Leitlinie, Wirkmechanismus, Evidenz: Laser-Therapie bei chronischen Wunden

© Peter Kurz

© Peter Kurz

von Susanne Moser

In der aktuellen S3-Leitlinie zur Lokaltherapie schwerheilender und/oder chronischer Wunden wird sie noch nicht empfohlen: Die Low-Level-Laser-Therapie (LLLT) oder der „Soft-Laser“. Dagegen sehen manche Fachleute vielversprechende Erfolge der photobiomodulierenden Therapien, zum Beispiel beim Diabetischen Fußsyndrom. Was bringt die LLLT wirklich? Dazu ein Blick auf den zugrundeliegenden Wirkmechanismus und auf die Studienlage zum Nutzen der LLLT in der Behandlung chronischer Wunden.


„Wegen unsicherer Evidenzgrundlage wurde keine Empfehlung verabschiedet“ – zu diesem einhelligen Fazit (Konsensstärke 100%) kommen die Verantwortlichen der jüngsten S3-Leitlinie zur Lokaltherapie schwerheilender und/oder chronischer Wunden mit Blick auf die Phototherapie im Allgemeinen und die LLLT im Besonderen. Sie begründen ihre Entscheidung mit der vorliegenden Studienlage, die keine „[…] belastbaren Aussagen zum Nutzen oder Schaden zu speziellen Arten oder Intensitäten der Phototherapie bei Wunden […]“ zulasse. Den Schwarzen Peter hat also die Studienlage – aus zwei Gründen:

  • Entweder waren in den gefundenen kontrollierten Studien zu wenig Teilnehmende eingeschlossen
  • oder Metaanalysen fassen unterschiedliche Settings – insbesondere hinsichtlich der Bestrahlungseinstellungen und Therapiedauer – zusammen [1].
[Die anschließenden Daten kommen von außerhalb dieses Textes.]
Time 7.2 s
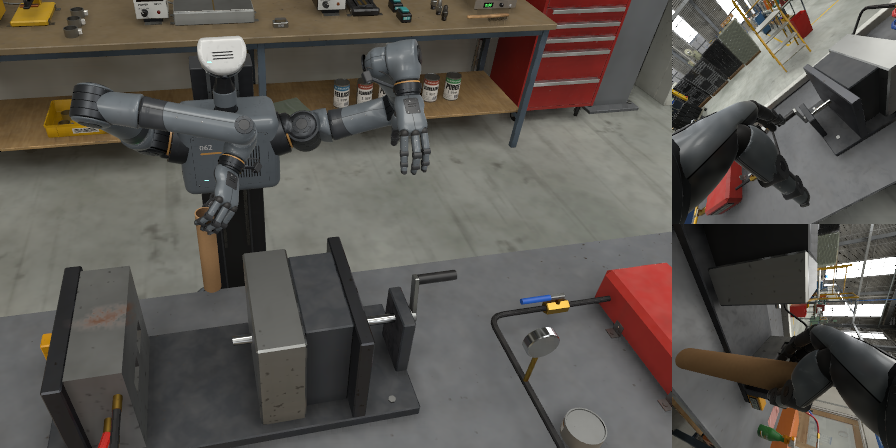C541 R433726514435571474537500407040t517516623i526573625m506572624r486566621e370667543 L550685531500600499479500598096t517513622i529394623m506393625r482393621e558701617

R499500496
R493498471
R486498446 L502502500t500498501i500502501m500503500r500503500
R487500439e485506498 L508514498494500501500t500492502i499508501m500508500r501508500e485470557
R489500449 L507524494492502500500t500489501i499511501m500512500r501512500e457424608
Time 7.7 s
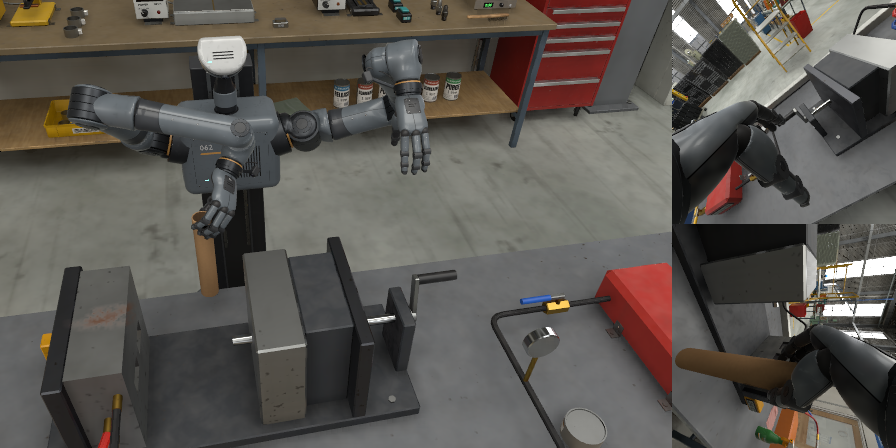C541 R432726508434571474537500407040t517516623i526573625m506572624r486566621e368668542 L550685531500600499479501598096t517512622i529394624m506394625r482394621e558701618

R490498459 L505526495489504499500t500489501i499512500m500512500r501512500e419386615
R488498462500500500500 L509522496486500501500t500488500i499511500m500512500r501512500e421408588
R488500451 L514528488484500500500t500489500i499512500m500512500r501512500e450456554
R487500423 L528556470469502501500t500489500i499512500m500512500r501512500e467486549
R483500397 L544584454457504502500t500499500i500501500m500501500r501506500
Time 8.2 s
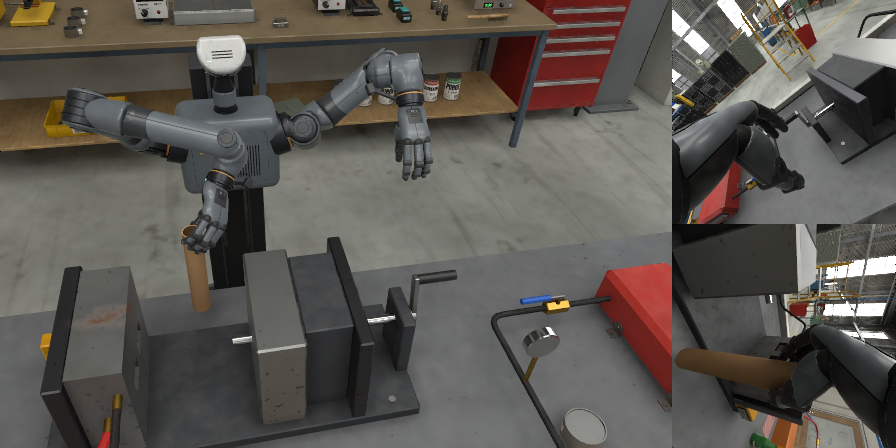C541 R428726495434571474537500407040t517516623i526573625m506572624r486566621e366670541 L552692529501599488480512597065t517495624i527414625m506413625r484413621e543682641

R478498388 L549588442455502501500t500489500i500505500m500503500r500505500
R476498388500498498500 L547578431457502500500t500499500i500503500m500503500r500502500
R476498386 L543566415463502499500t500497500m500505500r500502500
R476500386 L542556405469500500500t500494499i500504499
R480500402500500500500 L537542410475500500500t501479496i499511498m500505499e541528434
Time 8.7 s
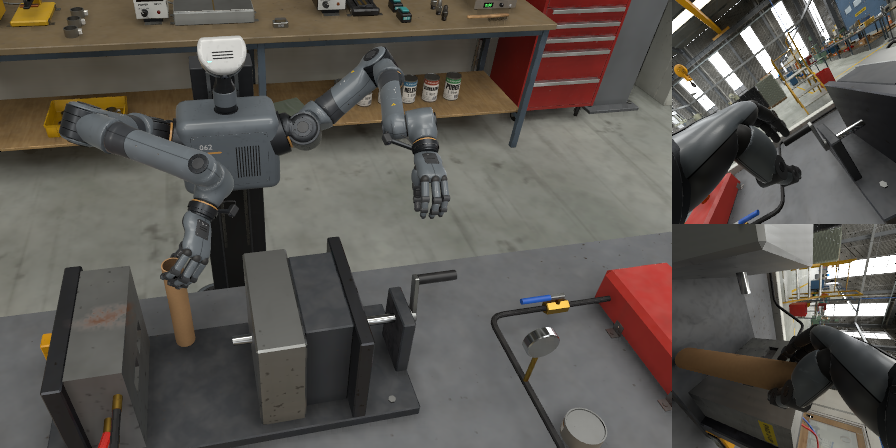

Photobiostimulation: Hypothesen zum Wirkmechanismus der LLLT

Bevor es um die Kritikpunkte aus der Leitlinie geht, zunächst zur Frage: Wie wirkt eigentlich die LLLT bei Wunden? Der entscheidende Begriff lautet „Photobiostimulation“, deren Mechanismus jedoch noch nicht vollständig geklärt ist. Bei der LLLT wird Gewebe per Laser oder Leuchtdiode (LED) kontinuierlich oder gepulst mit Infrarot- oder Nahinfrarotlicht bestrahlt. Die Energiedichte ist dabei geringer als bei anderen medizinischen Laser-Anwendungen wie beispielsweise der Ablation. Man vermutet, dass bestimmte Moleküle (Chromophoren), vor allem in den Mitochondrien der Zellen, die Lichtenergie absorbieren können. In der Folge kommt es zu verschiedenen Reaktionskaskaden auf molekularer Ebene. Dadurch werden unter anderem Membranrezeptoren, Enzyme und Botenstoffe (darunter Entzündungsmediatoren) sowie die Synthese des zellulären Energieträgers Adenosintriphosphat (ATP) beeinflusst. Außerdem entstehen reaktive Sauerstoffspezies, die wiederum die Herstellung von Proteinen und den Zellzyklus regulieren. Durch diese verschiedenen physiologischen Prozesse wirkt die LLLT unter anderem

  • antiinflammatorisch
  • analgetisch
  • regenerativ (Zellmigration/-proliferation, Angiogenese)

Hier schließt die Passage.